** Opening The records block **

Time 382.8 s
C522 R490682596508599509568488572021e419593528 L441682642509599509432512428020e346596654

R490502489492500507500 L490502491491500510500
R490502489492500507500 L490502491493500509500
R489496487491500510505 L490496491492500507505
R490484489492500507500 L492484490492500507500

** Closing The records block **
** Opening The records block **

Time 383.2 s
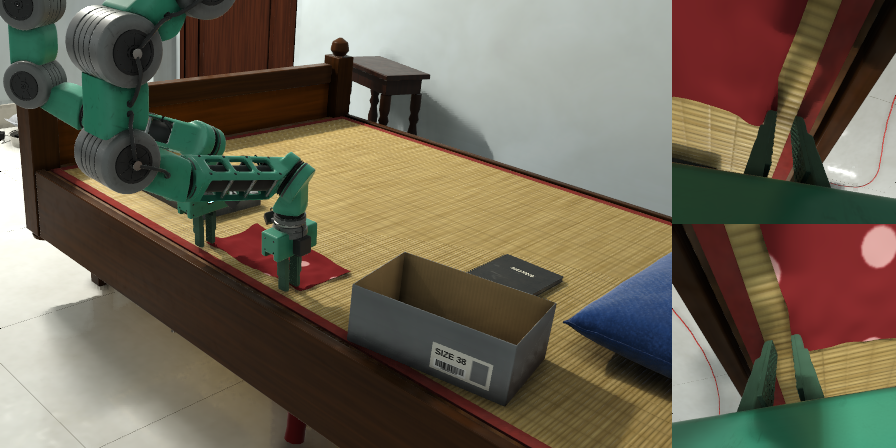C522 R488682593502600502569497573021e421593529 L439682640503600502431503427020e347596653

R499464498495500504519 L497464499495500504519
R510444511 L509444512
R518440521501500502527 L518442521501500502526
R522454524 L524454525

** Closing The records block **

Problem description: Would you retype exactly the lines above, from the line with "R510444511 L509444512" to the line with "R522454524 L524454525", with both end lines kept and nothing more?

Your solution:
R510444511 L509444512
R518440521501500502527 L518442521501500502526
R522454524 L524454525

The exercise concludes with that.